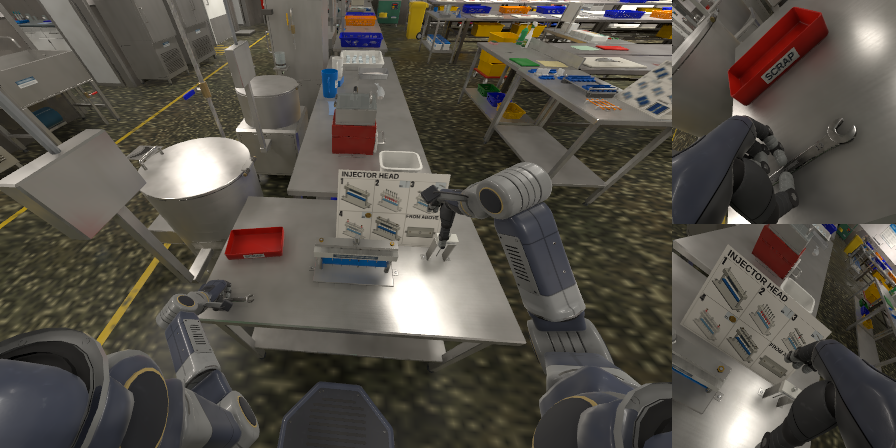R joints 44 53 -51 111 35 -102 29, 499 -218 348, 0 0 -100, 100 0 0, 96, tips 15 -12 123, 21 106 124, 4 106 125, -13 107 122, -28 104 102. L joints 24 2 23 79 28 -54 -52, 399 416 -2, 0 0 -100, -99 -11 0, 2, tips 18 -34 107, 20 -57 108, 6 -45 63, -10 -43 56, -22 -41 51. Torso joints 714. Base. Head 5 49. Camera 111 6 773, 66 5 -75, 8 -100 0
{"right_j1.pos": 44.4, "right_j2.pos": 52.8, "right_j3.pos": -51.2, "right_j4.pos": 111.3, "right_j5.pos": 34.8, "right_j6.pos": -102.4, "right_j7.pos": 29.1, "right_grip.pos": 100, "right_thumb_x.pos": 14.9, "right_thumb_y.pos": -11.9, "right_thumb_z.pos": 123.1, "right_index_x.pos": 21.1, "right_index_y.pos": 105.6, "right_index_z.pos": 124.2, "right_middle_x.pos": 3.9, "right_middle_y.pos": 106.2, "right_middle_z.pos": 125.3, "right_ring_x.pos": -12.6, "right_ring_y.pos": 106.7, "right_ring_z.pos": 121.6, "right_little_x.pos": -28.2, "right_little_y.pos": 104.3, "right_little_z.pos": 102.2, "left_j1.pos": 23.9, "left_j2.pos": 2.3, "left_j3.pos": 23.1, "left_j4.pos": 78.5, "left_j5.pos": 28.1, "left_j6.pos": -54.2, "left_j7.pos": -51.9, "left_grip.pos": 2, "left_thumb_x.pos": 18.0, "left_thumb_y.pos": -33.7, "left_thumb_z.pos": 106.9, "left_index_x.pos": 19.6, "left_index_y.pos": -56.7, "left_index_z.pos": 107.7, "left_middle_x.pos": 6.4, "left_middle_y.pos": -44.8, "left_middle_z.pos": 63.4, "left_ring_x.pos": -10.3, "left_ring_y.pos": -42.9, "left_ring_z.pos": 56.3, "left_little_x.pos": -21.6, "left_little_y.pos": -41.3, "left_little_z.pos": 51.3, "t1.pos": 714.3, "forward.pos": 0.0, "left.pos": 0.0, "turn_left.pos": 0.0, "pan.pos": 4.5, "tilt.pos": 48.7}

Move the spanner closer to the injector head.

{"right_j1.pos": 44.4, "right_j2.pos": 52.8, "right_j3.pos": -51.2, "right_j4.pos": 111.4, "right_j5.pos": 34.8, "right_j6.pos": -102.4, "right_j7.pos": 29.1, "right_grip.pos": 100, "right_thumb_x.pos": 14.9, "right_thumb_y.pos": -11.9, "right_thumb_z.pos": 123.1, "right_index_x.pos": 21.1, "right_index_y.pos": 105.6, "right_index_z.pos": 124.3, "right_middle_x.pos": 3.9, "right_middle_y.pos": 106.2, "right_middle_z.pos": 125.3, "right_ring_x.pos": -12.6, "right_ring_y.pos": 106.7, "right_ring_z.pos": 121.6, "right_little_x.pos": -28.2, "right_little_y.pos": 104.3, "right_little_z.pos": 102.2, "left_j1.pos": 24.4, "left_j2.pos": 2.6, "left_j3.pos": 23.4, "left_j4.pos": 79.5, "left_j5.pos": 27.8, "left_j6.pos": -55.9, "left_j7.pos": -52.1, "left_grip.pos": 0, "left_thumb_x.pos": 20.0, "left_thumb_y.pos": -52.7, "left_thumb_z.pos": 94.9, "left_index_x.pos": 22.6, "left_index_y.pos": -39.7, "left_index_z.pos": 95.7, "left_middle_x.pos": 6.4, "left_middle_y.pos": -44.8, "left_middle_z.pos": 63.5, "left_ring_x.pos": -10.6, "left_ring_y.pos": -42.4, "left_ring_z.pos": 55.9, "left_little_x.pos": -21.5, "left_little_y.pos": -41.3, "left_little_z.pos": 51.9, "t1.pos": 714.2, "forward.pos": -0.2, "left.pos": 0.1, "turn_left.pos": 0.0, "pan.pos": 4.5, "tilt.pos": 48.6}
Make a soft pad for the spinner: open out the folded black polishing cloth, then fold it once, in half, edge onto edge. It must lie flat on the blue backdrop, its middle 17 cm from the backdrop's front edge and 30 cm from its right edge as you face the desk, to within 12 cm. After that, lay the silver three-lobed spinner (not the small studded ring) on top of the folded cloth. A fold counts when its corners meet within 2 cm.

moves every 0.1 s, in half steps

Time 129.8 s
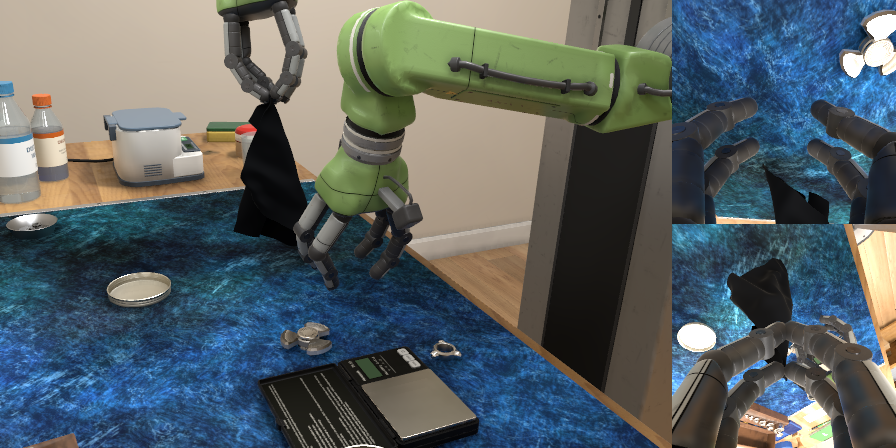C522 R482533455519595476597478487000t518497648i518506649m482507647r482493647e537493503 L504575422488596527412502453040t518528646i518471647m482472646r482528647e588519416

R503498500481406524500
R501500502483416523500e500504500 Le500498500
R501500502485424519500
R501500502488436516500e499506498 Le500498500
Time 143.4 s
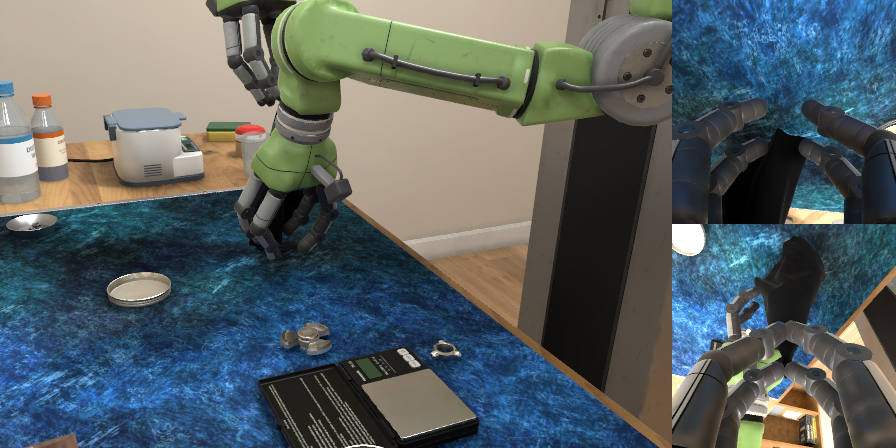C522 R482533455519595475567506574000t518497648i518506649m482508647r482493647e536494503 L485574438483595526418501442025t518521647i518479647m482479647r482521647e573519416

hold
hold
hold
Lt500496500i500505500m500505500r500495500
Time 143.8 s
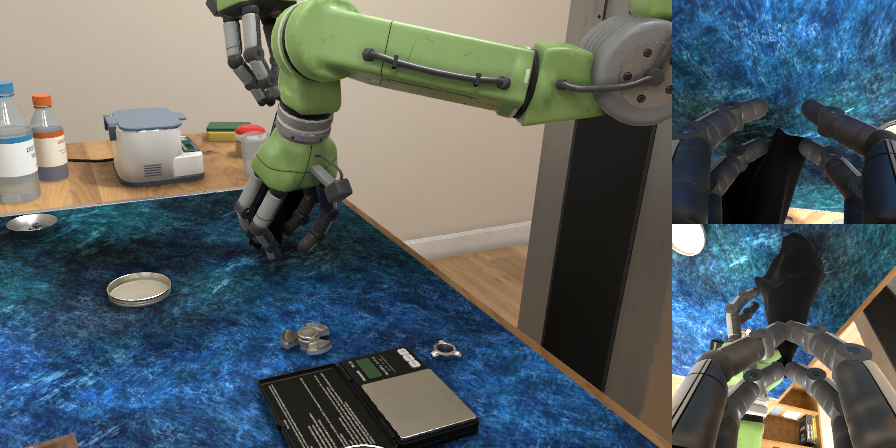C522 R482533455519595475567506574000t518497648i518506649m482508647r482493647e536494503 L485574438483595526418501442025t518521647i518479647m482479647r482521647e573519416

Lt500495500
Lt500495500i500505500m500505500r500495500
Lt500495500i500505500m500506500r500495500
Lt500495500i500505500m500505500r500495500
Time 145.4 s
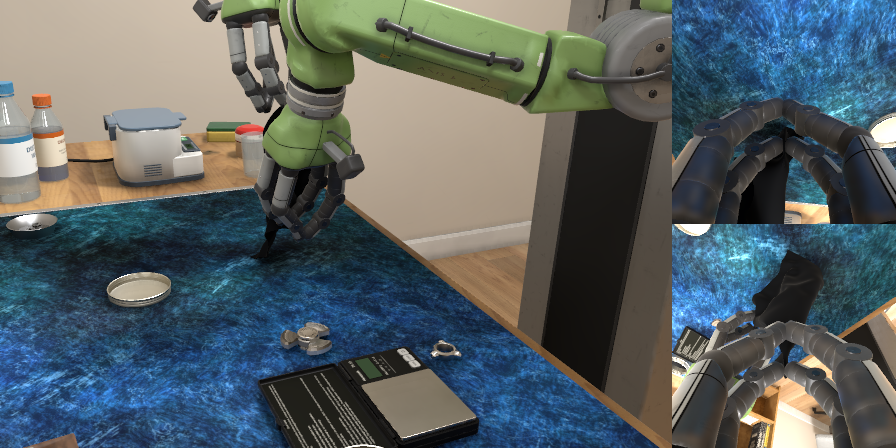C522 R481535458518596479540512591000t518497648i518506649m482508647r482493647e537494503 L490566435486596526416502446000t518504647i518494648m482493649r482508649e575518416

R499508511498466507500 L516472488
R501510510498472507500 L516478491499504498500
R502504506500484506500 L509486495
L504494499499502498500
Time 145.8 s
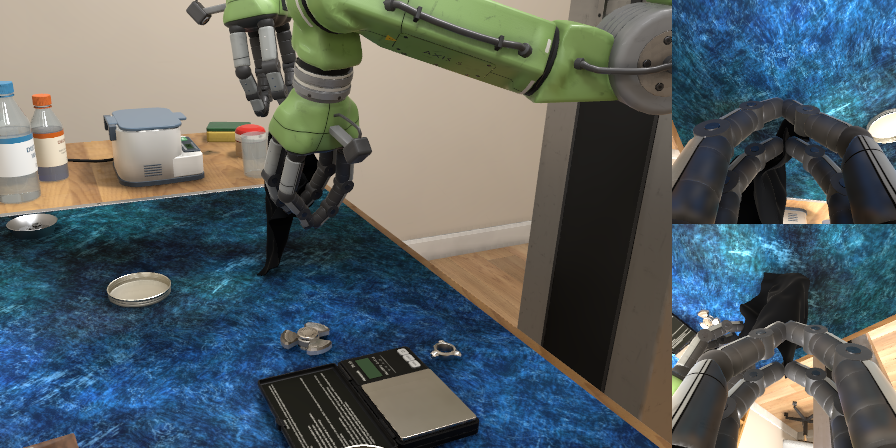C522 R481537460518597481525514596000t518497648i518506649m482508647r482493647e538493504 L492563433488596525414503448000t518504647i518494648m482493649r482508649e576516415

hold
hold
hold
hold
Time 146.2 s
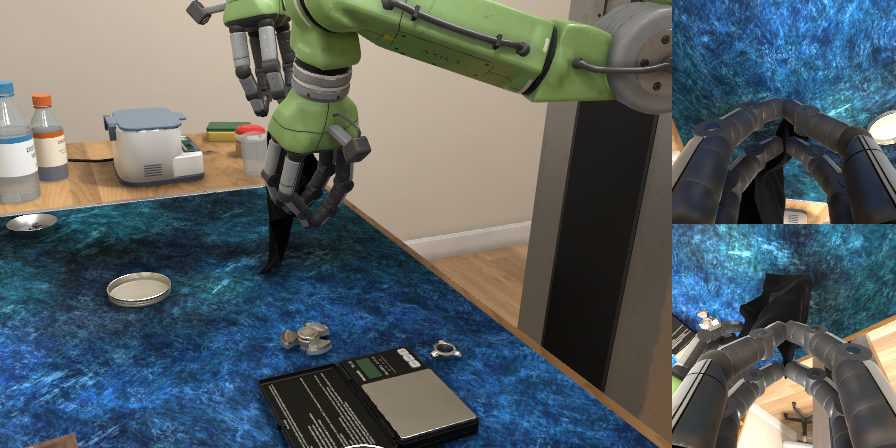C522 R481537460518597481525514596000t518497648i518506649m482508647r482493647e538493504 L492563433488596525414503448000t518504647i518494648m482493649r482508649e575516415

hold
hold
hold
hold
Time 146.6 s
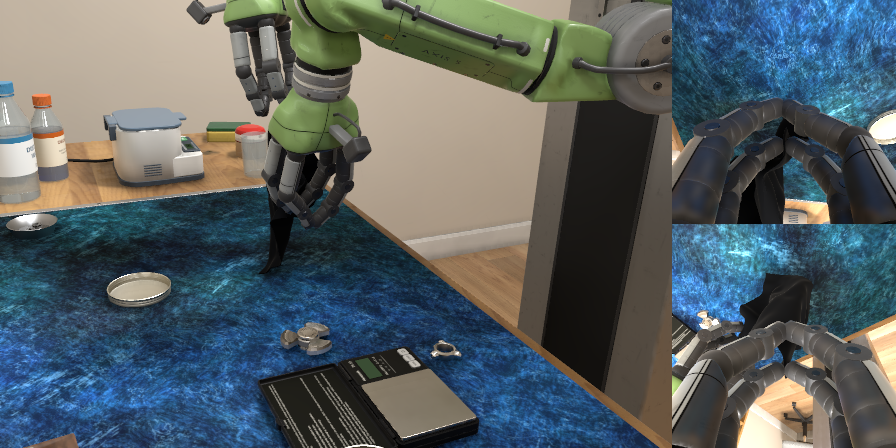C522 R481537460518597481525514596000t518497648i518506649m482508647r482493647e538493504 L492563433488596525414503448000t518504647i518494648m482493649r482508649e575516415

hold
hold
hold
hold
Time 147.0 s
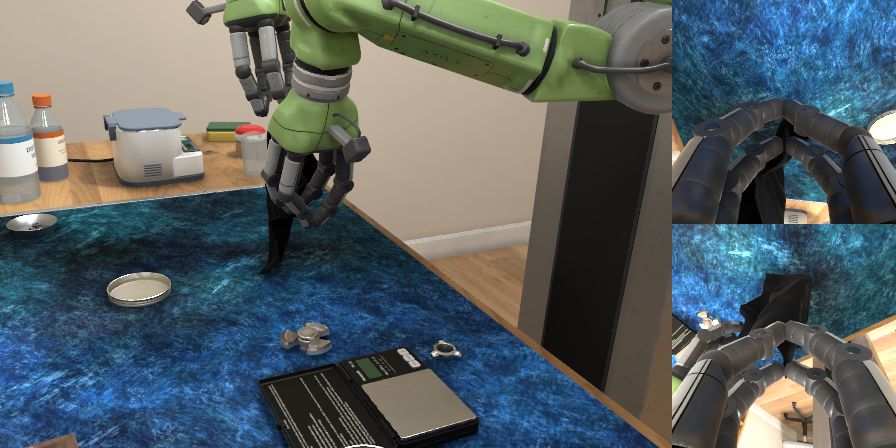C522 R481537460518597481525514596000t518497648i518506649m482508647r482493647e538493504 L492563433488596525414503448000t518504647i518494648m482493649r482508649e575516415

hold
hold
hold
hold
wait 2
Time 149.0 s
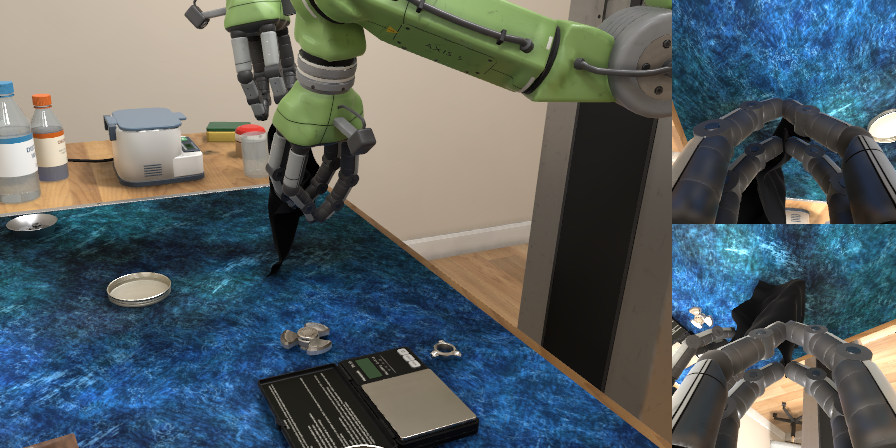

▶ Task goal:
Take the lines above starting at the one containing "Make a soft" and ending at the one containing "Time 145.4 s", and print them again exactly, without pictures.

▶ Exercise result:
Make a soft pad for the spinner: open out the folded black polishing cloth, then fold it once, in half, edge onto edge. It must lie flat on the blue backdrop, its middle 17 cm from the backdrop's front edge and 30 cm from its right edge as you face the desk, to within 12 cm. After that, lay the silver three-lobed spinner (not the small studded ring) on top of the folded cloth. A fold counts when its corners meet within 2 cm.

moves every 0.1 s, in half steps

Time 129.8 s
C522 R482533455519595476597478487000t518497648i518506649m482507647r482493647e537493503 L504575422488596527412502453040t518528646i518471647m482472646r482528647e588519416

R503498500481406524500
R501500502483416523500e500504500 Le500498500
R501500502485424519500
R501500502488436516500e499506498 Le500498500
Time 143.4 s
C522 R482533455519595475567506574000t518497648i518506649m482508647r482493647e536494503 L485574438483595526418501442025t518521647i518479647m482479647r482521647e573519416

hold
hold
hold
Lt500496500i500505500m500505500r500495500
Time 143.8 s
C522 R482533455519595475567506574000t518497648i518506649m482508647r482493647e536494503 L485574438483595526418501442025t518521647i518479647m482479647r482521647e573519416

Lt500495500
Lt500495500i500505500m500505500r500495500
Lt500495500i500505500m500506500r500495500
Lt500495500i500505500m500505500r500495500
Time 145.4 s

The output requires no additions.